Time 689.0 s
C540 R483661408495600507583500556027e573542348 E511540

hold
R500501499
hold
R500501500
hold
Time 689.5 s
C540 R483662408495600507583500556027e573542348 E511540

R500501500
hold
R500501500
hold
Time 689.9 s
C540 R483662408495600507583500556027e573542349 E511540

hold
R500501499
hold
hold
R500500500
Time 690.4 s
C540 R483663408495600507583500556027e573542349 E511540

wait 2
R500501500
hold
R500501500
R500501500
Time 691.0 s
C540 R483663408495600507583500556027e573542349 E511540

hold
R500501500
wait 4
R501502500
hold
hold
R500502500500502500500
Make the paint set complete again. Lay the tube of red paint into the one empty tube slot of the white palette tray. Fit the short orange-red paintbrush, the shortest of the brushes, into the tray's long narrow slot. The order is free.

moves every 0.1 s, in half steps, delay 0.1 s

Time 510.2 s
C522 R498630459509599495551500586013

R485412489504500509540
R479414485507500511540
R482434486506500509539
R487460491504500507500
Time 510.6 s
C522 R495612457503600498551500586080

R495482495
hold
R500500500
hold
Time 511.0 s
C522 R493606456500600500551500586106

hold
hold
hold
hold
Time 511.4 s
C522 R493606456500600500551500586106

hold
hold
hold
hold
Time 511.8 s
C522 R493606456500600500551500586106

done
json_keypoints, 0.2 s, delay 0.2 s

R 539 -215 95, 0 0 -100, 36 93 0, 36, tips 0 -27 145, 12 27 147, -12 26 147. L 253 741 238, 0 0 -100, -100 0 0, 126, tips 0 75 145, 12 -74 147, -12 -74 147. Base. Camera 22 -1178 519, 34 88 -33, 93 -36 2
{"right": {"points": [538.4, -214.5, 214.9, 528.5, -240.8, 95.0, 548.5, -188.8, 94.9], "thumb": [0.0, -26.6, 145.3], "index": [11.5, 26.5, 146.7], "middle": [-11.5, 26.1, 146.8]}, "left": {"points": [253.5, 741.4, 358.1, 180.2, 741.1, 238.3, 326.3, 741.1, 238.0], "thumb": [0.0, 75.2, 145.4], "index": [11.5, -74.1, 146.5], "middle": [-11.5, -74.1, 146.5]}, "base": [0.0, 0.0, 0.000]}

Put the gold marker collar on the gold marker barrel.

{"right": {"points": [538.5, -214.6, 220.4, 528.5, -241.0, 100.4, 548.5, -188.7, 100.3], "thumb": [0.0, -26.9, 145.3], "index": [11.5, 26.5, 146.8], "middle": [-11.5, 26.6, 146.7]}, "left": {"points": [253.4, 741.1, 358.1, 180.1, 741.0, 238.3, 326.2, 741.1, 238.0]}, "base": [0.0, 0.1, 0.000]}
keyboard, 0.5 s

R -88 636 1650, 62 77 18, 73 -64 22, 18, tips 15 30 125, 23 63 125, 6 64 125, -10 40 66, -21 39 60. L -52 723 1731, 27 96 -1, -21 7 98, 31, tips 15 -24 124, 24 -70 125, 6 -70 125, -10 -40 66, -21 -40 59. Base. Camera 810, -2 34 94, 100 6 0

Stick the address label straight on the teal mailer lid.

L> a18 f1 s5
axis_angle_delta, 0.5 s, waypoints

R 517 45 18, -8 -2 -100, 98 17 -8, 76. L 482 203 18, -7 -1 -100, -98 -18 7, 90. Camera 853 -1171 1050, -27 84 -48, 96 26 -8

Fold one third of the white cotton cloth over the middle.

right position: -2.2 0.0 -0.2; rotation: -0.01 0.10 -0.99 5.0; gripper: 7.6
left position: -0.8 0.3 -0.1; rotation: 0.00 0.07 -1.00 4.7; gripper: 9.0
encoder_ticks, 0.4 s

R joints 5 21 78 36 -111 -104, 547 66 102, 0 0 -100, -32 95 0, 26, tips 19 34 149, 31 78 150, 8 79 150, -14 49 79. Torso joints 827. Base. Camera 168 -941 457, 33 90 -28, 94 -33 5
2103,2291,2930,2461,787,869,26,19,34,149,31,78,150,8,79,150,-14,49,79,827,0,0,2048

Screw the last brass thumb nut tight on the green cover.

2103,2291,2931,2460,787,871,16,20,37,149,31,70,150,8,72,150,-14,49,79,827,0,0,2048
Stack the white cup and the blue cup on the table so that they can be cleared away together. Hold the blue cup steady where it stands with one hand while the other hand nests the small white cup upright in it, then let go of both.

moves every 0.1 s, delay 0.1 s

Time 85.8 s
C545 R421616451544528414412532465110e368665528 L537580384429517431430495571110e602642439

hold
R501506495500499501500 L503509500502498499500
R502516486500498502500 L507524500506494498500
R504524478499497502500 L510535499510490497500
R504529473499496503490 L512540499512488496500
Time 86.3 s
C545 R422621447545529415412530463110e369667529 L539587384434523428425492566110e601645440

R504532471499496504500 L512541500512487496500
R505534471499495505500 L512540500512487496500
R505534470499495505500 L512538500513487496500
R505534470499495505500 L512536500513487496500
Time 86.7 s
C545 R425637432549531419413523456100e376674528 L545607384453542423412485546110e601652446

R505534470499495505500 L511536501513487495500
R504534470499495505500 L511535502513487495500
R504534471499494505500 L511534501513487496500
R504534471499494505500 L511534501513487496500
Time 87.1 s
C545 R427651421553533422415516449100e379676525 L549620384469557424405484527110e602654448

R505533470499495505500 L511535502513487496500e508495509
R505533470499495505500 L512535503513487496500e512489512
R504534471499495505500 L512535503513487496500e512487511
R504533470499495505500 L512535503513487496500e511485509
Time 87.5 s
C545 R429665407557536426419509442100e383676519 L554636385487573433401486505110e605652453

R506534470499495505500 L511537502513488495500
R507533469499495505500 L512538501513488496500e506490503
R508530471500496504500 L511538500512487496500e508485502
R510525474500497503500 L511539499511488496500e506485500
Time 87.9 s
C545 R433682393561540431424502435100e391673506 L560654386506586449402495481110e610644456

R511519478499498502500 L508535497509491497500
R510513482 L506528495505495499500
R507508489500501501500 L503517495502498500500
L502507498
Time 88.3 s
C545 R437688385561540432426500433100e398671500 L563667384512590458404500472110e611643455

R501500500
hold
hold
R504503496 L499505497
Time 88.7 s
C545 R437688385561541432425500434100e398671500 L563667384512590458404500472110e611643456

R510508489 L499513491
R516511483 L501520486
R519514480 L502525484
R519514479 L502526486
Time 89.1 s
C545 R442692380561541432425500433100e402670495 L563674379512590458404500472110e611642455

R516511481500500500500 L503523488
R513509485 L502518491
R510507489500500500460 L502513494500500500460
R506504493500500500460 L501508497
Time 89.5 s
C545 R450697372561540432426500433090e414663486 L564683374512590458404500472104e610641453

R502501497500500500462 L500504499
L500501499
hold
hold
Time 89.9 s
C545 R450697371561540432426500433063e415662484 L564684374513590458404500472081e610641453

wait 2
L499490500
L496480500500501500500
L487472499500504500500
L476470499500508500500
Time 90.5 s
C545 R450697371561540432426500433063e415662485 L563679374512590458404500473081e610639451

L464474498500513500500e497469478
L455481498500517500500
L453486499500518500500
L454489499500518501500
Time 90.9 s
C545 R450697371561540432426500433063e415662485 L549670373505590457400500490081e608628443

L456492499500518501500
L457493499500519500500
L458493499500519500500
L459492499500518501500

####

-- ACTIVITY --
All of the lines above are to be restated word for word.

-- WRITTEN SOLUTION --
Time 689.0 s
C540 R483661408495600507583500556027e573542348 E511540

hold
R500501499
hold
R500501500
hold
Time 689.5 s
C540 R483662408495600507583500556027e573542348 E511540

R500501500
hold
R500501500
hold
Time 689.9 s
C540 R483662408495600507583500556027e573542349 E511540

hold
R500501499
hold
hold
R500500500
Time 690.4 s
C540 R483663408495600507583500556027e573542349 E511540

wait 2
R500501500
hold
R500501500
R500501500
Time 691.0 s
C540 R483663408495600507583500556027e573542349 E511540

hold
R500501500
wait 4
R501502500
hold
hold
R500502500500502500500
Make the paint set complete again. Lay the tube of red paint into the one empty tube slot of the white palette tray. Fit the short orange-red paintbrush, the shortest of the brushes, into the tray's long narrow slot. The order is free.

moves every 0.1 s, in half steps, delay 0.1 s

Time 510.2 s
C522 R498630459509599495551500586013

R485412489504500509540
R479414485507500511540
R482434486506500509539
R487460491504500507500
Time 510.6 s
C522 R495612457503600498551500586080

R495482495
hold
R500500500
hold
Time 511.0 s
C522 R493606456500600500551500586106

hold
hold
hold
hold
Time 511.4 s
C522 R493606456500600500551500586106

hold
hold
hold
hold
Time 511.8 s
C522 R493606456500600500551500586106

done
json_keypoints, 0.2 s, delay 0.2 s

R 539 -215 95, 0 0 -100, 36 93 0, 36, tips 0 -27 145, 12 27 147, -12 26 147. L 253 741 238, 0 0 -100, -100 0 0, 126, tips 0 75 145, 12 -74 147, -12 -74 147. Base. Camera 22 -1178 519, 34 88 -33, 93 -36 2
{"right": {"points": [538.4, -214.5, 214.9, 528.5, -240.8, 95.0, 548.5, -188.8, 94.9], "thumb": [0.0, -26.6, 145.3], "index": [11.5, 26.5, 146.7], "middle": [-11.5, 26.1, 146.8]}, "left": {"points": [253.5, 741.4, 358.1, 180.2, 741.1, 238.3, 326.3, 741.1, 238.0], "thumb": [0.0, 75.2, 145.4], "index": [11.5, -74.1, 146.5], "middle": [-11.5, -74.1, 146.5]}, "base": [0.0, 0.0, 0.000]}

Put the gold marker collar on the gold marker barrel.

{"right": {"points": [538.5, -214.6, 220.4, 528.5, -241.0, 100.4, 548.5, -188.7, 100.3], "thumb": [0.0, -26.9, 145.3], "index": [11.5, 26.5, 146.8], "middle": [-11.5, 26.6, 146.7]}, "left": {"points": [253.4, 741.1, 358.1, 180.1, 741.0, 238.3, 326.2, 741.1, 238.0]}, "base": [0.0, 0.1, 0.000]}
keyboard, 0.5 s

R -88 636 1650, 62 77 18, 73 -64 22, 18, tips 15 30 125, 23 63 125, 6 64 125, -10 40 66, -21 39 60. L -52 723 1731, 27 96 -1, -21 7 98, 31, tips 15 -24 124, 24 -70 125, 6 -70 125, -10 -40 66, -21 -40 59. Base. Camera 810, -2 34 94, 100 6 0

Stick the address label straight on the teal mailer lid.

L> a18 f1 s5
axis_angle_delta, 0.5 s, waypoints

R 517 45 18, -8 -2 -100, 98 17 -8, 76. L 482 203 18, -7 -1 -100, -98 -18 7, 90. Camera 853 -1171 1050, -27 84 -48, 96 26 -8

Fold one third of the white cotton cloth over the middle.

right position: -2.2 0.0 -0.2; rotation: -0.01 0.10 -0.99 5.0; gripper: 7.6
left position: -0.8 0.3 -0.1; rotation: 0.00 0.07 -1.00 4.7; gripper: 9.0
encoder_ticks, 0.4 s

R joints 5 21 78 36 -111 -104, 547 66 102, 0 0 -100, -32 95 0, 26, tips 19 34 149, 31 78 150, 8 79 150, -14 49 79. Torso joints 827. Base. Camera 168 -941 457, 33 90 -28, 94 -33 5
2103,2291,2930,2461,787,869,26,19,34,149,31,78,150,8,79,150,-14,49,79,827,0,0,2048

Screw the last brass thumb nut tight on the green cover.

2103,2291,2931,2460,787,871,16,20,37,149,31,70,150,8,72,150,-14,49,79,827,0,0,2048
Stack the white cup and the blue cup on the table so that they can be cleared away together. Hold the blue cup steady where it stands with one hand while the other hand nests the small white cup upright in it, then let go of both.

moves every 0.1 s, delay 0.1 s

Time 85.8 s
C545 R421616451544528414412532465110e368665528 L537580384429517431430495571110e602642439

hold
R501506495500499501500 L503509500502498499500
R502516486500498502500 L507524500506494498500
R504524478499497502500 L510535499510490497500
R504529473499496503490 L512540499512488496500
Time 86.3 s
C545 R422621447545529415412530463110e369667529 L539587384434523428425492566110e601645440

R504532471499496504500 L512541500512487496500
R505534471499495505500 L512540500512487496500
R505534470499495505500 L512538500513487496500
R505534470499495505500 L512536500513487496500
Time 86.7 s
C545 R425637432549531419413523456100e376674528 L545607384453542423412485546110e601652446

R505534470499495505500 L511536501513487495500
R504534470499495505500 L511535502513487495500
R504534471499494505500 L511534501513487496500
R504534471499494505500 L511534501513487496500
Time 87.1 s
C545 R427651421553533422415516449100e379676525 L549620384469557424405484527110e602654448

R505533470499495505500 L511535502513487496500e508495509
R505533470499495505500 L512535503513487496500e512489512
R504534471499495505500 L512535503513487496500e512487511
R504533470499495505500 L512535503513487496500e511485509
Time 87.5 s
C545 R429665407557536426419509442100e383676519 L554636385487573433401486505110e605652453

R506534470499495505500 L511537502513488495500
R507533469499495505500 L512538501513488496500e506490503
R508530471500496504500 L511538500512487496500e508485502
R510525474500497503500 L511539499511488496500e506485500
Time 87.9 s
C545 R433682393561540431424502435100e391673506 L560654386506586449402495481110e610644456

R511519478499498502500 L508535497509491497500
R510513482 L506528495505495499500
R507508489500501501500 L503517495502498500500
L502507498
Time 88.3 s
C545 R437688385561540432426500433100e398671500 L563667384512590458404500472110e611643455

R501500500
hold
hold
R504503496 L499505497
Time 88.7 s
C545 R437688385561541432425500434100e398671500 L563667384512590458404500472110e611643456

R510508489 L499513491
R516511483 L501520486
R519514480 L502525484
R519514479 L502526486
Time 89.1 s
C545 R442692380561541432425500433100e402670495 L563674379512590458404500472110e611642455

R516511481500500500500 L503523488
R513509485 L502518491
R510507489500500500460 L502513494500500500460
R506504493500500500460 L501508497
Time 89.5 s
C545 R450697372561540432426500433090e414663486 L564683374512590458404500472104e610641453

R502501497500500500462 L500504499
L500501499
hold
hold
Time 89.9 s
C545 R450697371561540432426500433063e415662484 L564684374513590458404500472081e610641453

wait 2
L499490500
L496480500500501500500
L487472499500504500500
L476470499500508500500
Time 90.5 s
C545 R450697371561540432426500433063e415662485 L563679374512590458404500473081e610639451

L464474498500513500500e497469478
L455481498500517500500
L453486499500518500500
L454489499500518501500
Time 90.9 s
C545 R450697371561540432426500433063e415662485 L549670373505590457400500490081e608628443

L456492499500518501500
L457493499500519500500
L458493499500519500500
L459492499500518501500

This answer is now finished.